No time today? Save this recipe for next weekend’s NFL marathon and you’ll have a tender and toothsome repast just in time for the evening game time on Saturday, for example. A plate of guacamole and fresh vegetables is the perfect starter. For an extra hungry or larger group, add a pan of my crispy, green onion cornbread and don’t hold the butter since the soup is only 154 calories. Scroll down for the printable cornbread recipe. Leftovers with a drizzle of honey are great for breakfast.
No, I’m not much of a football fan, but this time of year even a baseball lover like me somehow ends up in front of the big screen for game-watching with friends and family. How many days until Opening Day? 79, guys, 79.
If you can’t wait until that perfect golden day in March, try this to keep you happy in the meantime:
SLOW COOKER TURKEY AND GREEN CHILE SOUP WITH BARLEY
Basic warming, filling and healthy dinner at its easiest. Change it up with what’s on hand. No wine? Water or broth will do. Use all carrots instead of carrots, parsnips, and turnips or just onions instead of the leeks and onions mentioned, for instance. Try frozen peas or corn in place of spinach or grated lemon rind for garnish if cheese isn’t on the menu. Not a green chile fan? Simply skip it. Use the herbs you like! Ground beef can also sub for the turkey.

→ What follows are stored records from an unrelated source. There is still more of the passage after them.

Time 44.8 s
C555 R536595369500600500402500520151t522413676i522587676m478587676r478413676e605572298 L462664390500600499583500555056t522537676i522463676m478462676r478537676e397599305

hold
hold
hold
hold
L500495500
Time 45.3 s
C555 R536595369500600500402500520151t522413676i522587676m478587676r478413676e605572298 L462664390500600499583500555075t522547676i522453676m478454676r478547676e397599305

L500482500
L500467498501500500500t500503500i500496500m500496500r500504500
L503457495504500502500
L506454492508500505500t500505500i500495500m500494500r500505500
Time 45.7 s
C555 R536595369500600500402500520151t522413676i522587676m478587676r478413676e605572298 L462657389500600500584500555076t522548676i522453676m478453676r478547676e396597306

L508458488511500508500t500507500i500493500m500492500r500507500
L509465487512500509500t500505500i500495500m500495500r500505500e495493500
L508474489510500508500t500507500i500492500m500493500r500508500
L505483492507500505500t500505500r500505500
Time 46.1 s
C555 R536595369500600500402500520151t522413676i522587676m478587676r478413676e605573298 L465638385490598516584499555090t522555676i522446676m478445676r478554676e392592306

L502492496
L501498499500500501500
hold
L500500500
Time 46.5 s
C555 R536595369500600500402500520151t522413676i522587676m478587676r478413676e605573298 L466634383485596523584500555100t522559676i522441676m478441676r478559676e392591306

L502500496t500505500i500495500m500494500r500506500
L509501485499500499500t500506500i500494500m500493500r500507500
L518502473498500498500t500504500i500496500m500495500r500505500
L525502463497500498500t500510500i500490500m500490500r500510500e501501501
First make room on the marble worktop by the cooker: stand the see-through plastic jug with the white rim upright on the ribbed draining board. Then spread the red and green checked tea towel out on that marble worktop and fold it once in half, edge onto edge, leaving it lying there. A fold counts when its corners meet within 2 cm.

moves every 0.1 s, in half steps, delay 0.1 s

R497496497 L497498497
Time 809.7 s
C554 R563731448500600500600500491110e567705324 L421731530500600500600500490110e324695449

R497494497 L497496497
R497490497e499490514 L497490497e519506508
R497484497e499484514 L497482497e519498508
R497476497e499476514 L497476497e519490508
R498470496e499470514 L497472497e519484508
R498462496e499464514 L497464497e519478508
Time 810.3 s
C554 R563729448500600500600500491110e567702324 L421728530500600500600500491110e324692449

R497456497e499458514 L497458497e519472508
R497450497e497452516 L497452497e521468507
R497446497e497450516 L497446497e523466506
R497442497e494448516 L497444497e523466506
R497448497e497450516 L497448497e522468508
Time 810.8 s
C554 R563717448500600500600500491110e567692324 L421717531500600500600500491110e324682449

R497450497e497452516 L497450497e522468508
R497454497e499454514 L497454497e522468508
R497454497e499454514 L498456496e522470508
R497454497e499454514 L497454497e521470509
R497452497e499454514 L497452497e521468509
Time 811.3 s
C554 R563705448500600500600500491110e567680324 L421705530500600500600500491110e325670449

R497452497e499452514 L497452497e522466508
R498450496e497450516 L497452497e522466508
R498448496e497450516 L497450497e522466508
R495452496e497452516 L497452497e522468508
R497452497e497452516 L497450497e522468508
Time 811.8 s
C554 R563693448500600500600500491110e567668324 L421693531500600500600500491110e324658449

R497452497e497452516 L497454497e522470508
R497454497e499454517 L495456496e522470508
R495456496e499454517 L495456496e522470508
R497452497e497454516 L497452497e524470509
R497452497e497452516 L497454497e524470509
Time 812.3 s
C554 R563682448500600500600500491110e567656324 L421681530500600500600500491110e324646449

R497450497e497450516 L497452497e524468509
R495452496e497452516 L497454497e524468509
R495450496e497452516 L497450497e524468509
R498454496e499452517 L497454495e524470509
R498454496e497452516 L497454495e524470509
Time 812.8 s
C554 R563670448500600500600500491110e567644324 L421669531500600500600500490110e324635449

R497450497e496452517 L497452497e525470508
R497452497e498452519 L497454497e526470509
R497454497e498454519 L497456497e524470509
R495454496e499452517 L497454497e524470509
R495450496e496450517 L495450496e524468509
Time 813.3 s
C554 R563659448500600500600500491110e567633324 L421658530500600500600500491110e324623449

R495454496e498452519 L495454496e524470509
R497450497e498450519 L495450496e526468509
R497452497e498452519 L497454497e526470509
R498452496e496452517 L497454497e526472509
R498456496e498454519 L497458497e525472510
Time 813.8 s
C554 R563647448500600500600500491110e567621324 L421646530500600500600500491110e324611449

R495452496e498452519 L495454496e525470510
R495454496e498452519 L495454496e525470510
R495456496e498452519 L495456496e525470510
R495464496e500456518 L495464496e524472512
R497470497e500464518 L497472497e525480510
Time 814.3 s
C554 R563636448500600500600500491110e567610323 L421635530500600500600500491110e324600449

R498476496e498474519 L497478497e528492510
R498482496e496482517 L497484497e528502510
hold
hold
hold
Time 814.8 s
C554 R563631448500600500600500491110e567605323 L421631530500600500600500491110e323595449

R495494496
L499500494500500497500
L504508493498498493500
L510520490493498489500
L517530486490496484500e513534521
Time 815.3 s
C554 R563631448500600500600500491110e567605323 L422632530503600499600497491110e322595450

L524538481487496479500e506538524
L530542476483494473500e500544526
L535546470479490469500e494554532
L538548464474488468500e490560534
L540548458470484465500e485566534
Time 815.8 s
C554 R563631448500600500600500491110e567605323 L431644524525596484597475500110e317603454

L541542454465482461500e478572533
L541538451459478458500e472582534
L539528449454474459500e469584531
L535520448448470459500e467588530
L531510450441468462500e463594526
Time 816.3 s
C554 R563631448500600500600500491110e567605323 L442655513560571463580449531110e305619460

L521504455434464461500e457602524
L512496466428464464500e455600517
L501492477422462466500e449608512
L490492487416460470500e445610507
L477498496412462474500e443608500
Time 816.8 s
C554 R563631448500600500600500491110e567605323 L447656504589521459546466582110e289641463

- 2 pounds ground, lean turkey
- 1 large onion, chopped
- 3 leeks, white and light green parts only, sliced thinly
- 2 medium carrots, peeled and sliced into 1/2-inch pieces
- 2 medium parsnips, trimmed and sliced thinly
- 1 small turnip, peeled and diced
- 3 stalks celery, diced
- 5 garlic cloves, minced
- 1/2 cup chopped, roasted mild green chiles ( two 4-ounce cans, drained)
- 3/4 cup uncooked pearl barley (not quick-cooking)
- 1 cup dry white wine
- 2 cups water
- 4 cups (32 ounces) chicken broth, low sodium
- 1 15-ounce can chopped tomatoes
- 1 1/2 teaspoons kosher salt
- 1 teaspoon freshly ground black pepper
- Pinch crushed red pepper
- 2 teaspoons dried thyme
- 1/2 teaspoon ground sage
- 1/2 teaspoon dried or ground rosemary
- 2 bay leaves
- Handful fresh parsley, chopped
- 1 cup shredded fresh spinach or kale — add at end
- 4-ounces sharp Cheddar cheese, grated — for garnish
- Hot sauce–pass at the table
Brown turkey in a heavy skillet until no pink remains. Drain most of fat, if needed, leaving a little in the pan. Add the the leeks and onion to the skillet and cook for 5 minutes, stirring, until softened. Add cooked turkey, leeks and onions, along with the remaining ingredients except the spinach, cheese, and hot sauce, (celery – parsley) to a 6-quart slow cooker. Cook on low 6 hours; add fresh spinach and cook another 30-60 minutes or until barley and all of vegetables are totally tender. Taste and adjust seasonings. Serve hot with a sprinkle of cheese. A bottle of hot sauce at the table will be appreciated by some.
COOKING POT NOTES: If you do this in the Instant Pot (IP) or a slow cooker with sautéing capability, you can sauté the meat and vegetables first right in the pot. While I didn’t make this in my 6-quart IP, but rather in my 6.5 quart All-Clad Slow Cooker, I think the 8-quart IP might be the better choice for size if you’re going the IP route.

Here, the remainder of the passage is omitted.